Cerebras is just one of several next-gen chip companies on the market, but it’s the first of its ilk to go public. Groq, started by former engineers who worked on Google’s TPU chips, sold to Nvidia last Christmas for $20 billion, becoming a key part of the chip giant’s inference strategy. SambaNova, another competitor, was reported to be in acquisition talks with Intel in December, before changing course and raising investment from the chipmaker and others in February at a $5.1 billion valuation.
Meanwhile, Cerebras has bolstered its market position further ahead of its IPO with a handful of high-profile deals.
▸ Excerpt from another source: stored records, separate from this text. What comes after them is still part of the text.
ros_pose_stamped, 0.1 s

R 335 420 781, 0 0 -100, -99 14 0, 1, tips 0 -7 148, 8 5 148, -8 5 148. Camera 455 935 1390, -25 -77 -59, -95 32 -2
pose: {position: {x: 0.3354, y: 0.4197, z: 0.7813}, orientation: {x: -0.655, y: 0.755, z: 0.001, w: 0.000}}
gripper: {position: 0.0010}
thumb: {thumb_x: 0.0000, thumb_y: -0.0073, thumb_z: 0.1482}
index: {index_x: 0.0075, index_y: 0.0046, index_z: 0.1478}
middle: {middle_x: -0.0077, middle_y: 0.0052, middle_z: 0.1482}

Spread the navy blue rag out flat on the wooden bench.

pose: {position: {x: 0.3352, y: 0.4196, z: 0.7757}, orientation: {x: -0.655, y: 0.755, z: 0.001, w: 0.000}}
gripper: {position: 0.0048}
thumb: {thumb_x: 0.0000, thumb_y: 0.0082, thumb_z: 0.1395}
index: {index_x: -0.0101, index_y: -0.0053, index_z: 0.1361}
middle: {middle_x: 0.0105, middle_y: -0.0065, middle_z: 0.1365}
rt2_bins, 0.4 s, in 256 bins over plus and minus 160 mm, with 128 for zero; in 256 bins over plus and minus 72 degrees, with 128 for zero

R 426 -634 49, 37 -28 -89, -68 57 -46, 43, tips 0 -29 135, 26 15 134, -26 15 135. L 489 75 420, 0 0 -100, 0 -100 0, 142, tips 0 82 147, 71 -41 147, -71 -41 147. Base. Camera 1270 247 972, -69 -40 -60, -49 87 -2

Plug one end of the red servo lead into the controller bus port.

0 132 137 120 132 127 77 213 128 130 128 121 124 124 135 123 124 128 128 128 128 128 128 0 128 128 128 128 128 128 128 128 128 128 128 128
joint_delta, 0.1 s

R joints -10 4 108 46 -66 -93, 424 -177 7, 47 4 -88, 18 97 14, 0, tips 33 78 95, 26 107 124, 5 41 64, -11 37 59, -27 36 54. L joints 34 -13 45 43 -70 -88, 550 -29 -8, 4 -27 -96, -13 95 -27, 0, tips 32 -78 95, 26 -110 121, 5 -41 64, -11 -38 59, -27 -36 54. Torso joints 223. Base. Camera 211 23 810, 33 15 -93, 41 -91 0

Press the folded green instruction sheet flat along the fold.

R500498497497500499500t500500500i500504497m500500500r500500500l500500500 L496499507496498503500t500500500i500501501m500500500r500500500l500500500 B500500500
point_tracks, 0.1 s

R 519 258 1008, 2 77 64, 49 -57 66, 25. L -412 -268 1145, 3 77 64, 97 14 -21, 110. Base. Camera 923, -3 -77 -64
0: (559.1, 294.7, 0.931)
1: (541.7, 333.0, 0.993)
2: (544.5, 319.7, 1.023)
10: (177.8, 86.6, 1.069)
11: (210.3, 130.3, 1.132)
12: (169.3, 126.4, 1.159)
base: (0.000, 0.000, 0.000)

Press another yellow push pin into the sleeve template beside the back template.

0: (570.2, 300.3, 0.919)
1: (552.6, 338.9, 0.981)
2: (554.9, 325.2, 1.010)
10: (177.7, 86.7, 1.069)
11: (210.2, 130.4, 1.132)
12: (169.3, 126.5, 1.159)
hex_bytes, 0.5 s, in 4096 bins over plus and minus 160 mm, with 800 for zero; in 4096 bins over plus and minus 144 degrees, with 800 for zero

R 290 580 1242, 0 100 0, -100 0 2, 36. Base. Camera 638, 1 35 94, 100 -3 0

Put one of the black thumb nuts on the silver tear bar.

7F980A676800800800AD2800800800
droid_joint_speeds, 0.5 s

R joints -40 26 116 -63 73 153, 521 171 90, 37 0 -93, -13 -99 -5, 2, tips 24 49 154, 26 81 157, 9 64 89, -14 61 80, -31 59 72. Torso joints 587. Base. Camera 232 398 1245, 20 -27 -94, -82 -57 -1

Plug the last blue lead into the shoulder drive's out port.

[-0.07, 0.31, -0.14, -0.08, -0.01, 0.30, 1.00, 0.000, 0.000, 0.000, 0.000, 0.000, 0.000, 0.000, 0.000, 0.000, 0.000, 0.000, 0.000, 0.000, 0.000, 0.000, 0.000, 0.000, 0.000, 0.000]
In January, OpenAI agreed to buy up to 750 megawatts of compute from Cerebras over three years in a deal valued at more than $20 billion. Cerebras also partnered with Amazon in March to bring its chips to the ecommerce giant’s AWS data centers.
Now as a public company, Cerebras is starting a new chapter. Last year, as the company was mired in its CFIUS drama, Feldman discussed his biggest concern as the company continued to grow. “I think the incentives in large companies are not to do pioneering innovation. The cost of failure, they believe, is very high,” he said. “We want massive return and massive and big risk. That's what we're looking for.”